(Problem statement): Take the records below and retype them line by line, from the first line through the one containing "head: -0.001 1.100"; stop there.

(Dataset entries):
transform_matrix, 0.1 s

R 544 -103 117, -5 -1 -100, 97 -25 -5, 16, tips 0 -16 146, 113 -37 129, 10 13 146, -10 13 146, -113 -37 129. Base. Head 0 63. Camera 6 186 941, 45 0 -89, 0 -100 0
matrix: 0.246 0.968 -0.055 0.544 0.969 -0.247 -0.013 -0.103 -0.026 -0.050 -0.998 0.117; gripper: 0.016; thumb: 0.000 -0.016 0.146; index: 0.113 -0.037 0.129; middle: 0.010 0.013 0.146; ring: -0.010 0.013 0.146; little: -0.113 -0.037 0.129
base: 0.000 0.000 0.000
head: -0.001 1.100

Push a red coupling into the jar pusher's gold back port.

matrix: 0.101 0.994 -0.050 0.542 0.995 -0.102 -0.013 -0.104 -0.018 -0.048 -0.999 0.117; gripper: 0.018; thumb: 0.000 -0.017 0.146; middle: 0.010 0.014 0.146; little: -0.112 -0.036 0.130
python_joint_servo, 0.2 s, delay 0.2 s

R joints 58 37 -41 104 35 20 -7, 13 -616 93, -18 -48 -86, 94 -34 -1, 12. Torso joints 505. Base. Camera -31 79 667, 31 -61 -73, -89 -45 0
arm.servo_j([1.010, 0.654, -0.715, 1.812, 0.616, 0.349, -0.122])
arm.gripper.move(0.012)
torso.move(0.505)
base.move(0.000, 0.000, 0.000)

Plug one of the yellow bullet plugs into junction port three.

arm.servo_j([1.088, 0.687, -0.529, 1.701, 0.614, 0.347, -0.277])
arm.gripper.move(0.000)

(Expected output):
transform_matrix, 0.1 s

R 544 -103 117, -5 -1 -100, 97 -25 -5, 16, tips 0 -16 146, 113 -37 129, 10 13 146, -10 13 146, -113 -37 129. Base. Head 0 63. Camera 6 186 941, 45 0 -89, 0 -100 0
matrix: 0.246 0.968 -0.055 0.544 0.969 -0.247 -0.013 -0.103 -0.026 -0.050 -0.998 0.117; gripper: 0.016; thumb: 0.000 -0.016 0.146; index: 0.113 -0.037 0.129; middle: 0.010 0.013 0.146; ring: -0.010 0.013 0.146; little: -0.113 -0.037 0.129
base: 0.000 0.000 0.000
head: -0.001 1.100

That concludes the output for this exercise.